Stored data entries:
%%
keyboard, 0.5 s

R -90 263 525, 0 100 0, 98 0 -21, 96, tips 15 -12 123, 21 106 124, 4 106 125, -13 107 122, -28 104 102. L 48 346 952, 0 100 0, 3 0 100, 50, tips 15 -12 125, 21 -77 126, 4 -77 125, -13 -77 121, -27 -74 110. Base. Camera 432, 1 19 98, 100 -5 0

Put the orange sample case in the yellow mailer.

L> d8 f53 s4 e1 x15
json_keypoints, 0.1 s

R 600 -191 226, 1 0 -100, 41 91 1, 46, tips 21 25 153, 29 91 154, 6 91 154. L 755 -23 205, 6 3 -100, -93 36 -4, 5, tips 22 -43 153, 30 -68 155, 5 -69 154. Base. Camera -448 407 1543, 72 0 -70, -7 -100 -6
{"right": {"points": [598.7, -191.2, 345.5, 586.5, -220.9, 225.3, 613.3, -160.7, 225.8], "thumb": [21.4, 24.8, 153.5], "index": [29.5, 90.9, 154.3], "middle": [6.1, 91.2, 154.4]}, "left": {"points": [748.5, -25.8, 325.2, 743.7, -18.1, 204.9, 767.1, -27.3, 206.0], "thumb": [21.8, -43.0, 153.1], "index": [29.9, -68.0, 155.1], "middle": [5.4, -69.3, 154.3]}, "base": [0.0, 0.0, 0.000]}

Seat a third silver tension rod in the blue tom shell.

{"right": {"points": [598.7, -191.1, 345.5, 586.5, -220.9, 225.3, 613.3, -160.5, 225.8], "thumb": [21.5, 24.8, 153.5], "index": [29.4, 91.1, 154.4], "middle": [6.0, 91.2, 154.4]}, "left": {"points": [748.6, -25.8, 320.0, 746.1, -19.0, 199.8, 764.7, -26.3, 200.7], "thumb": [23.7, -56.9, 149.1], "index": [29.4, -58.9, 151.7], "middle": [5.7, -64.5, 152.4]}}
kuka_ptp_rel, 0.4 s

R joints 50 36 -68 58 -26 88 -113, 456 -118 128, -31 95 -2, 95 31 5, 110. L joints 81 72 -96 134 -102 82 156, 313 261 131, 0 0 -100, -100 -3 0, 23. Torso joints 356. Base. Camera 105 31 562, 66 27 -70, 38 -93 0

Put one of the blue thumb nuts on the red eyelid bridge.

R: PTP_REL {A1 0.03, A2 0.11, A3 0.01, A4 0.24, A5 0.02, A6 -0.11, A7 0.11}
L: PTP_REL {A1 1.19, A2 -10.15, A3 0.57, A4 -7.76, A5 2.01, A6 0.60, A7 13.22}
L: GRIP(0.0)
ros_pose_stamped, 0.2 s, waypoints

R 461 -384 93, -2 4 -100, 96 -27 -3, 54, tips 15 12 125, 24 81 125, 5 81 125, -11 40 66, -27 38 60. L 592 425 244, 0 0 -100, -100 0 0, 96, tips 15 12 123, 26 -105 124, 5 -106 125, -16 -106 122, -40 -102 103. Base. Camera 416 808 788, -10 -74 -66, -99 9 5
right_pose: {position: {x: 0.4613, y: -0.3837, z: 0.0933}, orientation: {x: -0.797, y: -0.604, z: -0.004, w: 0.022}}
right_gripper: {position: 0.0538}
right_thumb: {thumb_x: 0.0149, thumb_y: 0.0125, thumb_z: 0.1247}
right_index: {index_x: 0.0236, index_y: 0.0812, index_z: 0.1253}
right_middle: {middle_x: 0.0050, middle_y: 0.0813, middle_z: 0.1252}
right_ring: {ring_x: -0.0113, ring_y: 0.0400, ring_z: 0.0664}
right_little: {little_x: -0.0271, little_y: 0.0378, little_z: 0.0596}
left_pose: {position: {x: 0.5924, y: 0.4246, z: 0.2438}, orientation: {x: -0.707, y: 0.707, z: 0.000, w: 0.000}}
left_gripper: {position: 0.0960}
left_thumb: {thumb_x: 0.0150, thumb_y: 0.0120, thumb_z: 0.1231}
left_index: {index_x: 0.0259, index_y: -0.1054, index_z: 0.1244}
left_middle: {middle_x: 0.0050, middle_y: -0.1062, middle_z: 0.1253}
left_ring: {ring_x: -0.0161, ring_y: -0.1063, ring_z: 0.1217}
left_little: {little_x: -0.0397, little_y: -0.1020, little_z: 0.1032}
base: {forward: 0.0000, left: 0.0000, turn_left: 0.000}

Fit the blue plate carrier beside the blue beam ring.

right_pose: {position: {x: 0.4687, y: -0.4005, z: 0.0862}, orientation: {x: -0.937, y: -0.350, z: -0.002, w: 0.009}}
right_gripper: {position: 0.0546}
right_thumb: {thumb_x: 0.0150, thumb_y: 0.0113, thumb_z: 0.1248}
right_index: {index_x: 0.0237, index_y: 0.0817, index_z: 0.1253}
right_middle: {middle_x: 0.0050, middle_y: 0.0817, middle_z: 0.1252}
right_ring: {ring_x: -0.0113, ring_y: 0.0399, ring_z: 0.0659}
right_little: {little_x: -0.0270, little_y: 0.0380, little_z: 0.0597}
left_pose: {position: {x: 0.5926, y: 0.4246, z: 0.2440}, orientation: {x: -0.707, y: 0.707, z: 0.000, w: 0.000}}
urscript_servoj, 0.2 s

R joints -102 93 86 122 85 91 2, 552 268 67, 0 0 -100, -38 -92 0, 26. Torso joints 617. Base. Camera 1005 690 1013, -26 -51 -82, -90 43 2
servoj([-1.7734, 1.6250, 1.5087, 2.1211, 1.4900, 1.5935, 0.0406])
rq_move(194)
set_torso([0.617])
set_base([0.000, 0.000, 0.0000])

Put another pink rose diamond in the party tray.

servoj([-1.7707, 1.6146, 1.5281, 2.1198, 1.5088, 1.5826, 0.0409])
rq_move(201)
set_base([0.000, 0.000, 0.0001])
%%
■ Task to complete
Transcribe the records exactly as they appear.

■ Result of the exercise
keyboard, 0.5 s

R -90 263 525, 0 100 0, 98 0 -21, 96, tips 15 -12 123, 21 106 124, 4 106 125, -13 107 122, -28 104 102. L 48 346 952, 0 100 0, 3 0 100, 50, tips 15 -12 125, 21 -77 126, 4 -77 125, -13 -77 121, -27 -74 110. Base. Camera 432, 1 19 98, 100 -5 0

Put the orange sample case in the yellow mailer.

L> d8 f53 s4 e1 x15
json_keypoints, 0.1 s

R 600 -191 226, 1 0 -100, 41 91 1, 46, tips 21 25 153, 29 91 154, 6 91 154. L 755 -23 205, 6 3 -100, -93 36 -4, 5, tips 22 -43 153, 30 -68 155, 5 -69 154. Base. Camera -448 407 1543, 72 0 -70, -7 -100 -6
{"right": {"points": [598.7, -191.2, 345.5, 586.5, -220.9, 225.3, 613.3, -160.7, 225.8], "thumb": [21.4, 24.8, 153.5], "index": [29.5, 90.9, 154.3], "middle": [6.1, 91.2, 154.4]}, "left": {"points": [748.5, -25.8, 325.2, 743.7, -18.1, 204.9, 767.1, -27.3, 206.0], "thumb": [21.8, -43.0, 153.1], "index": [29.9, -68.0, 155.1], "middle": [5.4, -69.3, 154.3]}, "base": [0.0, 0.0, 0.000]}

Seat a third silver tension rod in the blue tom shell.

{"right": {"points": [598.7, -191.1, 345.5, 586.5, -220.9, 225.3, 613.3, -160.5, 225.8], "thumb": [21.5, 24.8, 153.5], "index": [29.4, 91.1, 154.4], "middle": [6.0, 91.2, 154.4]}, "left": {"points": [748.6, -25.8, 320.0, 746.1, -19.0, 199.8, 764.7, -26.3, 200.7], "thumb": [23.7, -56.9, 149.1], "index": [29.4, -58.9, 151.7], "middle": [5.7, -64.5, 152.4]}}
kuka_ptp_rel, 0.4 s

R joints 50 36 -68 58 -26 88 -113, 456 -118 128, -31 95 -2, 95 31 5, 110. L joints 81 72 -96 134 -102 82 156, 313 261 131, 0 0 -100, -100 -3 0, 23. Torso joints 356. Base. Camera 105 31 562, 66 27 -70, 38 -93 0

Put one of the blue thumb nuts on the red eyelid bridge.

R: PTP_REL {A1 0.03, A2 0.11, A3 0.01, A4 0.24, A5 0.02, A6 -0.11, A7 0.11}
L: PTP_REL {A1 1.19, A2 -10.15, A3 0.57, A4 -7.76, A5 2.01, A6 0.60, A7 13.22}
L: GRIP(0.0)
ros_pose_stamped, 0.2 s, waypoints

R 461 -384 93, -2 4 -100, 96 -27 -3, 54, tips 15 12 125, 24 81 125, 5 81 125, -11 40 66, -27 38 60. L 592 425 244, 0 0 -100, -100 0 0, 96, tips 15 12 123, 26 -105 124, 5 -106 125, -16 -106 122, -40 -102 103. Base. Camera 416 808 788, -10 -74 -66, -99 9 5
right_pose: {position: {x: 0.4613, y: -0.3837, z: 0.0933}, orientation: {x: -0.797, y: -0.604, z: -0.004, w: 0.022}}
right_gripper: {position: 0.0538}
right_thumb: {thumb_x: 0.0149, thumb_y: 0.0125, thumb_z: 0.1247}
right_index: {index_x: 0.0236, index_y: 0.0812, index_z: 0.1253}
right_middle: {middle_x: 0.0050, middle_y: 0.0813, middle_z: 0.1252}
right_ring: {ring_x: -0.0113, ring_y: 0.0400, ring_z: 0.0664}
right_little: {little_x: -0.0271, little_y: 0.0378, little_z: 0.0596}
left_pose: {position: {x: 0.5924, y: 0.4246, z: 0.2438}, orientation: {x: -0.707, y: 0.707, z: 0.000, w: 0.000}}
left_gripper: {position: 0.0960}
left_thumb: {thumb_x: 0.0150, thumb_y: 0.0120, thumb_z: 0.1231}
left_index: {index_x: 0.0259, index_y: -0.1054, index_z: 0.1244}
left_middle: {middle_x: 0.0050, middle_y: -0.1062, middle_z: 0.1253}
left_ring: {ring_x: -0.0161, ring_y: -0.1063, ring_z: 0.1217}
left_little: {little_x: -0.0397, little_y: -0.1020, little_z: 0.1032}
base: {forward: 0.0000, left: 0.0000, turn_left: 0.000}

Fit the blue plate carrier beside the blue beam ring.

right_pose: {position: {x: 0.4687, y: -0.4005, z: 0.0862}, orientation: {x: -0.937, y: -0.350, z: -0.002, w: 0.009}}
right_gripper: {position: 0.0546}
right_thumb: {thumb_x: 0.0150, thumb_y: 0.0113, thumb_z: 0.1248}
right_index: {index_x: 0.0237, index_y: 0.0817, index_z: 0.1253}
right_middle: {middle_x: 0.0050, middle_y: 0.0817, middle_z: 0.1252}
right_ring: {ring_x: -0.0113, ring_y: 0.0399, ring_z: 0.0659}
right_little: {little_x: -0.0270, little_y: 0.0380, little_z: 0.0597}
left_pose: {position: {x: 0.5926, y: 0.4246, z: 0.2440}, orientation: {x: -0.707, y: 0.707, z: 0.000, w: 0.000}}
urscript_servoj, 0.2 s

R joints -102 93 86 122 85 91 2, 552 268 67, 0 0 -100, -38 -92 0, 26. Torso joints 617. Base. Camera 1005 690 1013, -26 -51 -82, -90 43 2
servoj([-1.7734, 1.6250, 1.5087, 2.1211, 1.4900, 1.5935, 0.0406])
rq_move(194)
set_torso([0.617])
set_base([0.000, 0.000, 0.0000])

Put another pink rose diamond in the party tray.

servoj([-1.7707, 1.6146, 1.5281, 2.1198, 1.5088, 1.5826, 0.0409])
rq_move(201)
set_base([0.000, 0.000, 0.0001])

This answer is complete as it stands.